Tax the heat are a modern British band with a rock’n’roll sensibility.
On their powerful debut album ‘fed to the lions’ is a sound inspired by the great bands of the ’60s – The Kinks, The Beatles, The Stones, The Yardbirds, the who – but comparable to contemporary artists such as Jack White, Queens of the Stone Age and The Black Keys.
As guitarist/vocalist Alex Veale says: “we love the energy of those ’60s bands. Maximum r&b – that’s the basis for tax the heat. But we’re taking it somewhere else, bridging the gap between old and new, creating something that has that raw energy but is also original.”
Fed to the Lions is produced and mixed by Evansson, who has previously worked with Siouxsie Sioux, Goldfrapp and Robert Plant on his 2005 album ‘mighty rearranger’. “Evansson is the perfect guy for us,” Veale says. “His approach to songs and sounds is kind of odd and quirky, and that really fits what we’re going for.” as drummer Jack Taylor explains: “we didn’t want to make an album that was too retro. We wanted something that’s our own.”
It was in 2012, in Bristol, that Veale and Taylor formed Tax the Heat with bassist Antonio Angotti and guitarist JP Jacyshyn. The friendship between Veale and Taylor dates back to their school days in a West Country village. A chance meeting in 2012 led them to start working together as a duo, before Angotti and Jacyshyn completed the line-up. “We loved the idea of those great blues-rock bands playing in small, sweaty clubs in the ’60s,” Veale says. “That was the blueprint for the songs we were writing. But we wanted to be a little more riffy and raucous.”
Tax the Heat played their first gig in January 2013. Later that year, the band’s self-recorded demos gained the interest of Chris Goss, leader of legendary rock band Masters of Reality and producer of Kyuss, Queens of the Stone Age and The Cult. “Our management asked us for a shortlist of producers,” Veale says, “and Chris was number one on the list. He produced ‘Rated R’ for Queens of the Stone Age, and that album is a massive influence on us.” After hearing Tax the Heat’s demos, Goss agreed to produce an E.P. for the band. It was recorded in Bath following a European tour with Masters of Reality, and engineered by Tom Dalgety, who went on to produce the debut album by Royal Blood, which topped the UK chart in 2014 and won the Mercury Prize for best album.
Tax the Heat’s E.P was released in November 2013 on a limited run of 10” vinyl. Since then, the band’s music has picked up airplay on BBC Radio 2, Kerrang! Radio, Planet Rock and BBC Introducing.
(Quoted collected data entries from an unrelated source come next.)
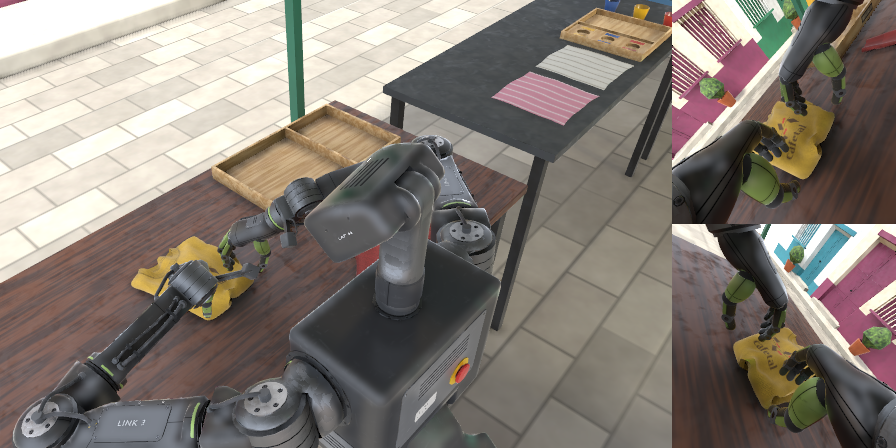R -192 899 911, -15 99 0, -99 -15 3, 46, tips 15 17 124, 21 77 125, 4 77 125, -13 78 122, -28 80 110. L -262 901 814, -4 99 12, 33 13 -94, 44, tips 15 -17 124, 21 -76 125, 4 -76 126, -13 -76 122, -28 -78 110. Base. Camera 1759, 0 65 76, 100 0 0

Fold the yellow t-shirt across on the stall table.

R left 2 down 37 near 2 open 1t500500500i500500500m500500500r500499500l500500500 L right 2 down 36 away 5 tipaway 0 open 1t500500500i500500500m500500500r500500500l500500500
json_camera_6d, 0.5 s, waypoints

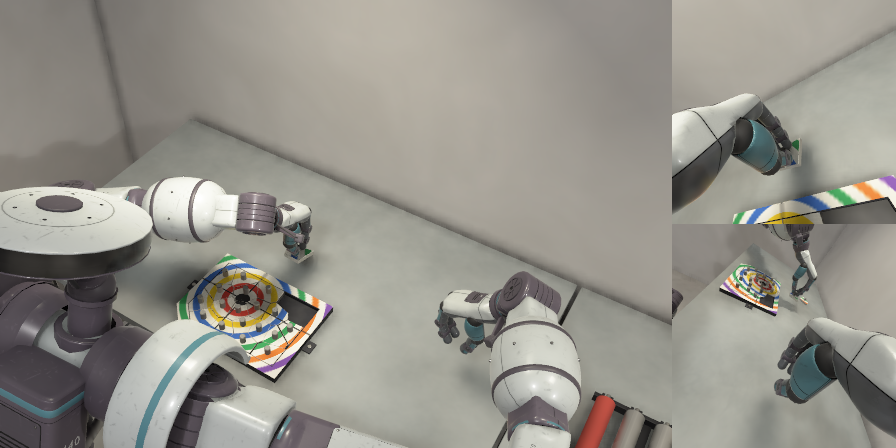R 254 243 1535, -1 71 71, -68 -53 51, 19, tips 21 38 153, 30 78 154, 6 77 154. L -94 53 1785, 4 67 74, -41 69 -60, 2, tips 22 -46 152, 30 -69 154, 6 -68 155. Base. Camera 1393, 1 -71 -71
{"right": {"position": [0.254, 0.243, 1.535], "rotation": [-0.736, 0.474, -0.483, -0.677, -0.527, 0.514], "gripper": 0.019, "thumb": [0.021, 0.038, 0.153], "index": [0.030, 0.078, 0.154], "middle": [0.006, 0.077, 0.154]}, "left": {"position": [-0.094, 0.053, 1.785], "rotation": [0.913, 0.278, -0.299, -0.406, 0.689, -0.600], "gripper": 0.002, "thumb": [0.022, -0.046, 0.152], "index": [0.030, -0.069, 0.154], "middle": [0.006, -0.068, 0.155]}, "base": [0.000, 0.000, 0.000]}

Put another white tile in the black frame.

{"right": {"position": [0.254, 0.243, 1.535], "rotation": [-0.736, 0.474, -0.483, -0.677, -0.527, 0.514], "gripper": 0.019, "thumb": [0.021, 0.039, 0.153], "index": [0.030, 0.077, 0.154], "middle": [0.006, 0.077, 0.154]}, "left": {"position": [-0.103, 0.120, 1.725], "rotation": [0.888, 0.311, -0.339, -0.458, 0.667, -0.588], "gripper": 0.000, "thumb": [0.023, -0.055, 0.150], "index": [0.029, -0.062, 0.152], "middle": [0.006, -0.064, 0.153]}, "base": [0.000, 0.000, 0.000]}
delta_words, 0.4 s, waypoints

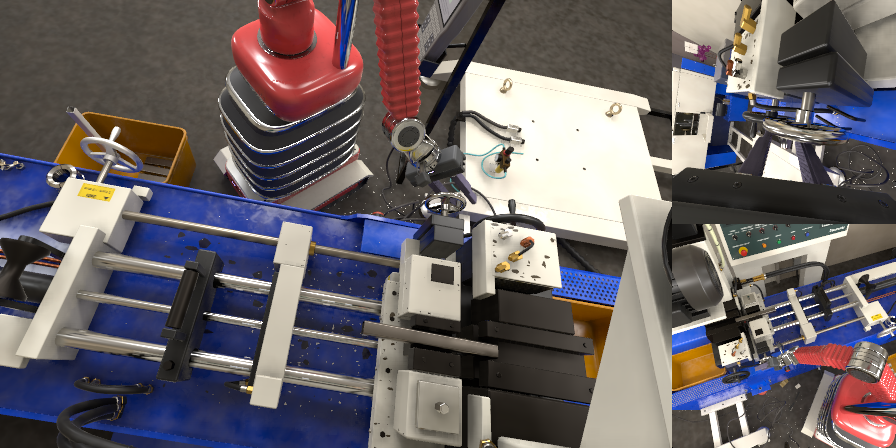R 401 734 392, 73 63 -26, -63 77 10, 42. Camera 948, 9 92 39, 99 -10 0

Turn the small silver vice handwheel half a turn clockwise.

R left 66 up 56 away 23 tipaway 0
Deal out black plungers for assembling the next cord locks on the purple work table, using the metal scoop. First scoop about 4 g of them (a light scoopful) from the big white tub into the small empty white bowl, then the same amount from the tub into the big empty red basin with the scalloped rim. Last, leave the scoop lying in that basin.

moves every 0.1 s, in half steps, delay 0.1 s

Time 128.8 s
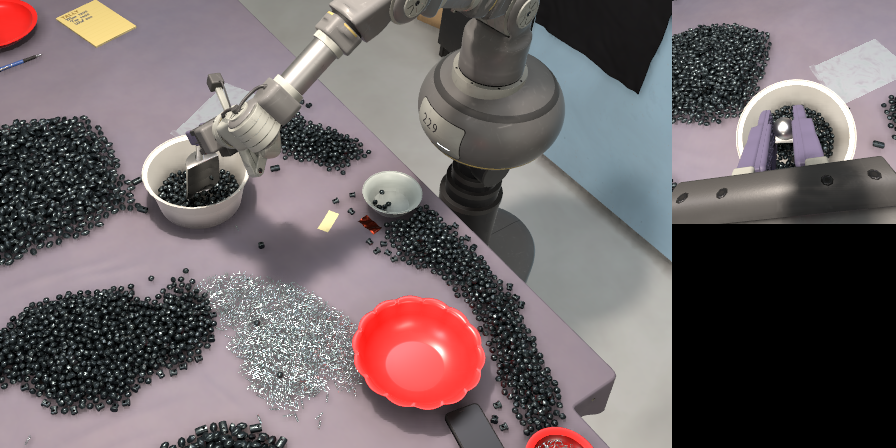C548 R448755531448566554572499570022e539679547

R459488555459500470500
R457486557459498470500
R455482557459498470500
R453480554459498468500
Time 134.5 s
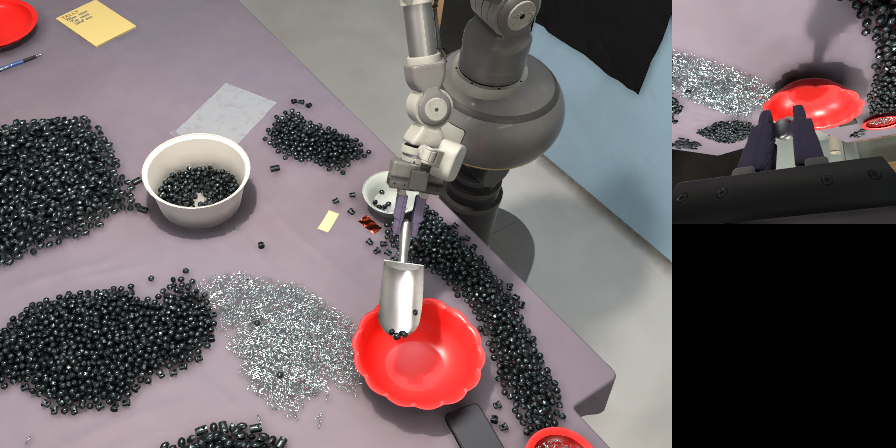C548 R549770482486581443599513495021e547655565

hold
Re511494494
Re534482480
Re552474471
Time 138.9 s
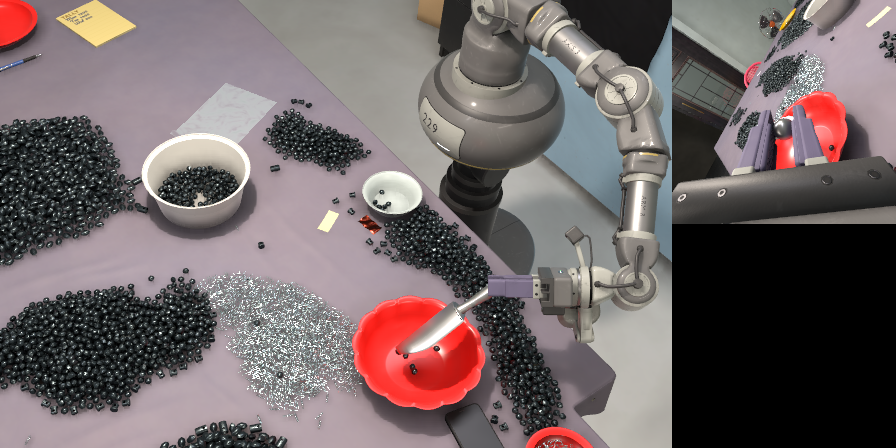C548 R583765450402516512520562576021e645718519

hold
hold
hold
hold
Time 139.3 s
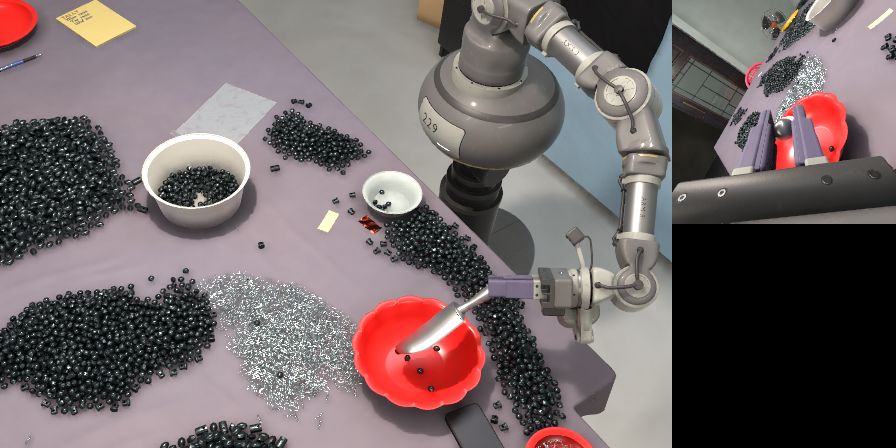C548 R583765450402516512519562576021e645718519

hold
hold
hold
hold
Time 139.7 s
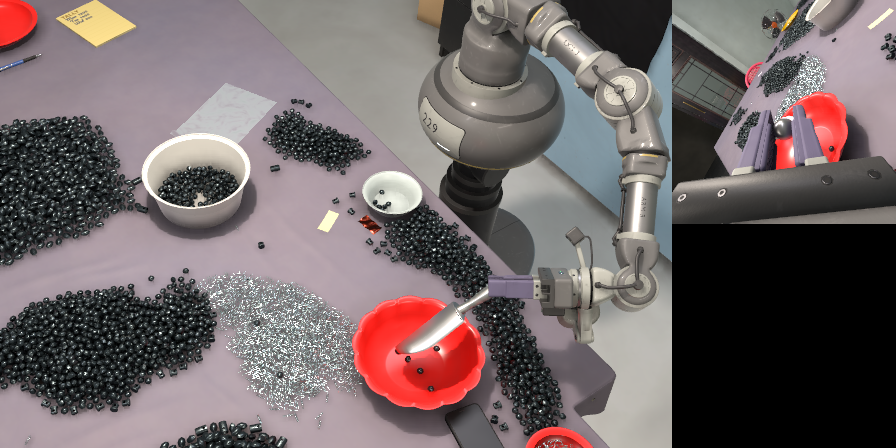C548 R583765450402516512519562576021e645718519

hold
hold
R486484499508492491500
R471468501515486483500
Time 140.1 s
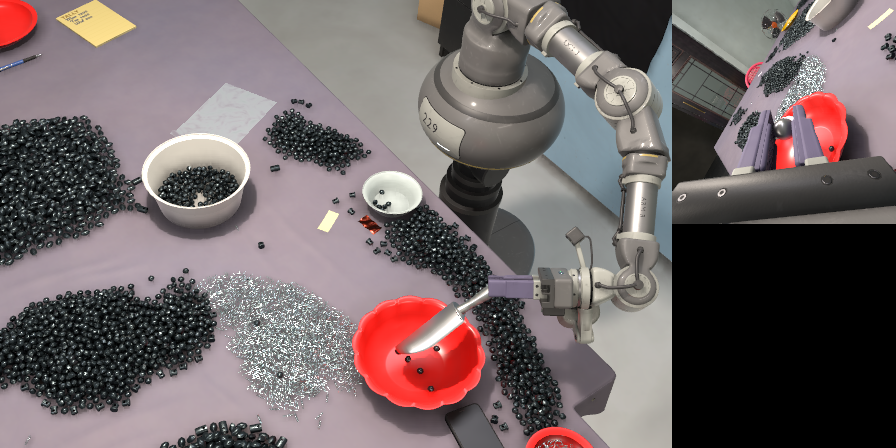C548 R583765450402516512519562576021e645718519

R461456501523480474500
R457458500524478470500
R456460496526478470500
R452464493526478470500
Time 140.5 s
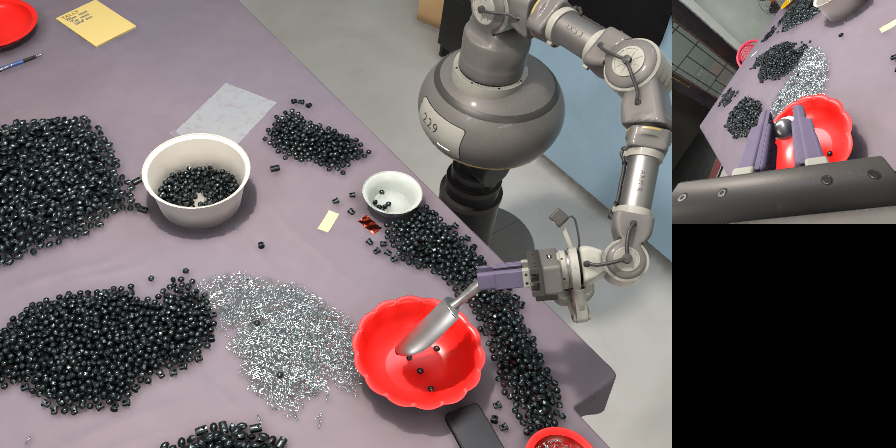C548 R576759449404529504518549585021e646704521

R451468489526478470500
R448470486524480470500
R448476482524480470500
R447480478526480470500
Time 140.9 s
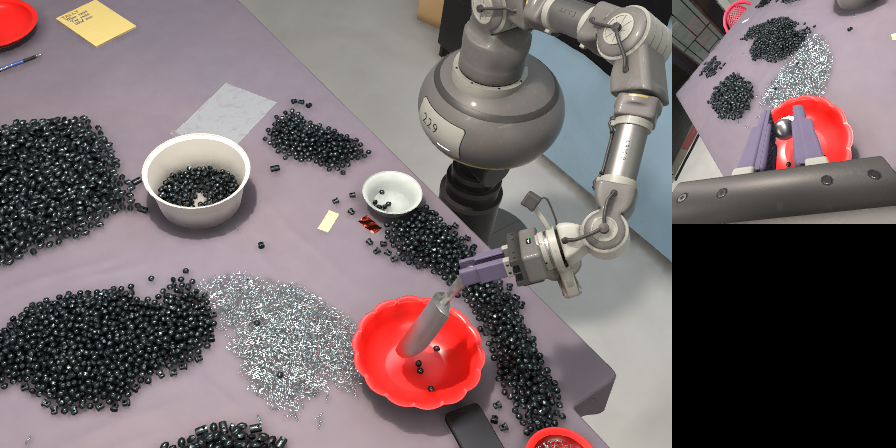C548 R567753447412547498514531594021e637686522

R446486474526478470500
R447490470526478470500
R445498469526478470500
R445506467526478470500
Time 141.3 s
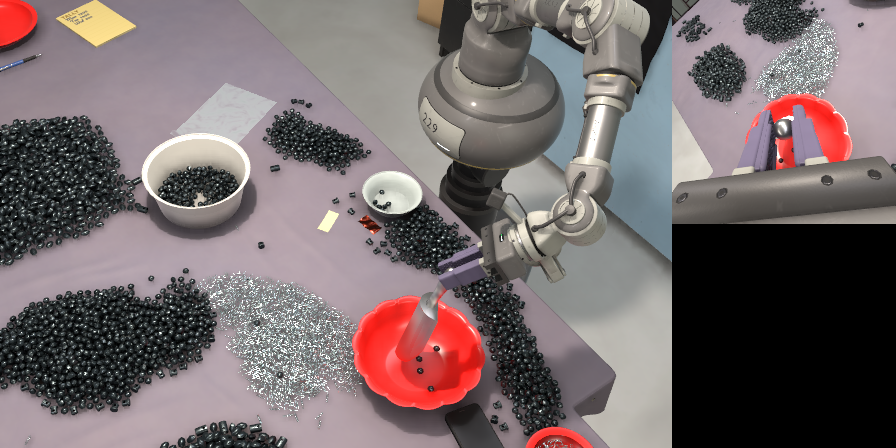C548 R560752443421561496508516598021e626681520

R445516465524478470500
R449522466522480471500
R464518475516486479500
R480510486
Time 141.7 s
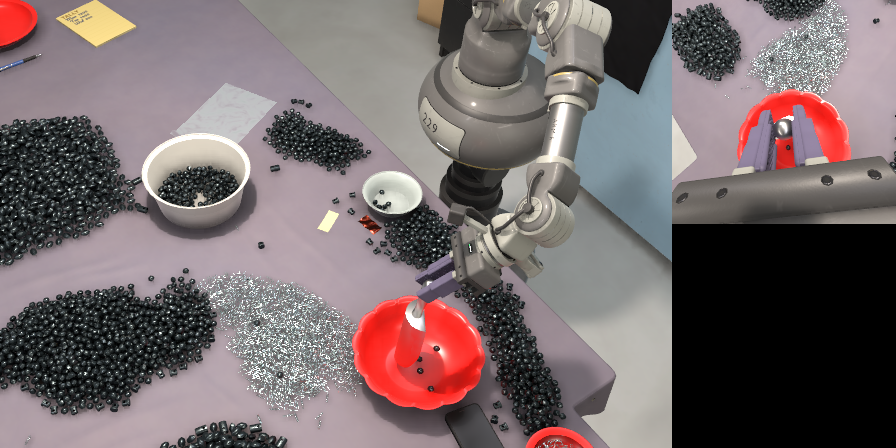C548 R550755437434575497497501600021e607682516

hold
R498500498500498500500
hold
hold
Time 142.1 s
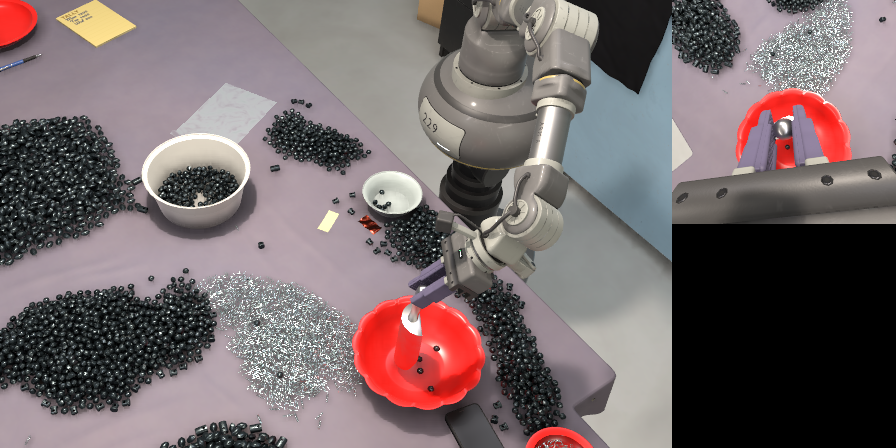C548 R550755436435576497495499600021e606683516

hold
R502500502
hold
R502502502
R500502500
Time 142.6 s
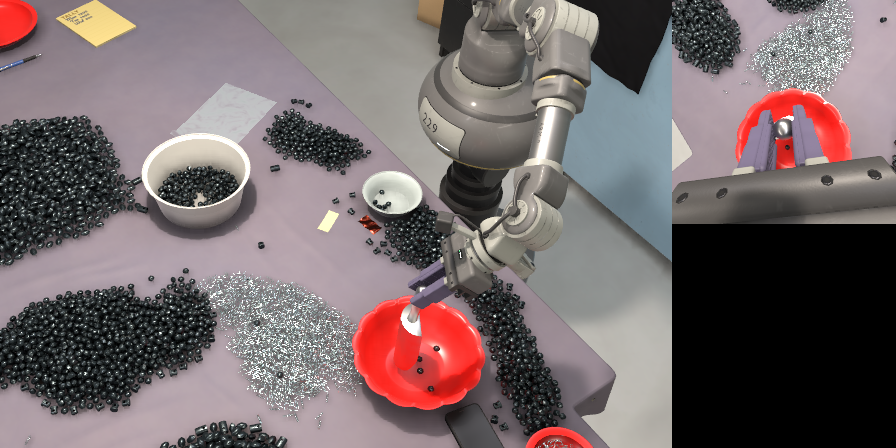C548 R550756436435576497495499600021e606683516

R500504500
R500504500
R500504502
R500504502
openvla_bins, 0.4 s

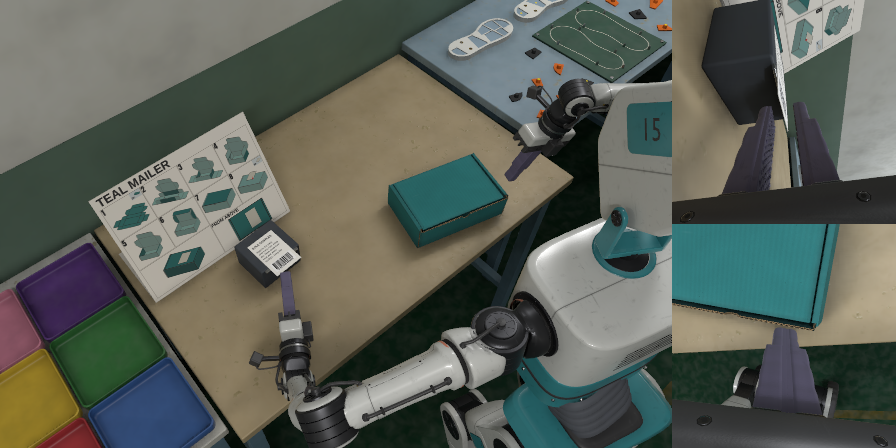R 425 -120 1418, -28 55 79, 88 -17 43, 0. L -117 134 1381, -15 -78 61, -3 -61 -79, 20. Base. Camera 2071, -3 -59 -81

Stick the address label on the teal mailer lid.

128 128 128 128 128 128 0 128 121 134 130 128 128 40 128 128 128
In addition, Tax the Heat have built their reputation as a live act: touring with Thunder, Reef, Black Star Riders (ex-Thin Lizzy), Ash, The Graveltones, The Virginmarys and The Cadillac Three; appearing at major festivals, Download and Calling, in 2014; and playing their first headline UK tour in December 2015.
Fed to the Lions is the culmination of this intense three-year period. As Alex Veale says: “working with Chris Goss is what put us on the path to becoming the band that’s on the album. He made us think about the band in a different way, making it our own thing. And we took that on into the album.”
“It was all about capturing that live energy on the record,” says Jack Taylor. “We didn’t want to go fully old-school with it – we used modern technology. But what you hear on the album is the four of us playing together, no overdubs. A lot of live takes.”
“Rhythm-and-blues rock’n’roll is the root of it,” Veale says. “But when you listen to the album, it’s more than that. There’s a lot of depth to these songs, a lot of melodic content. And yet, there’s something from the old school that still remains. The way we play, it’s like all those great old bands that we love. Tight but loose.”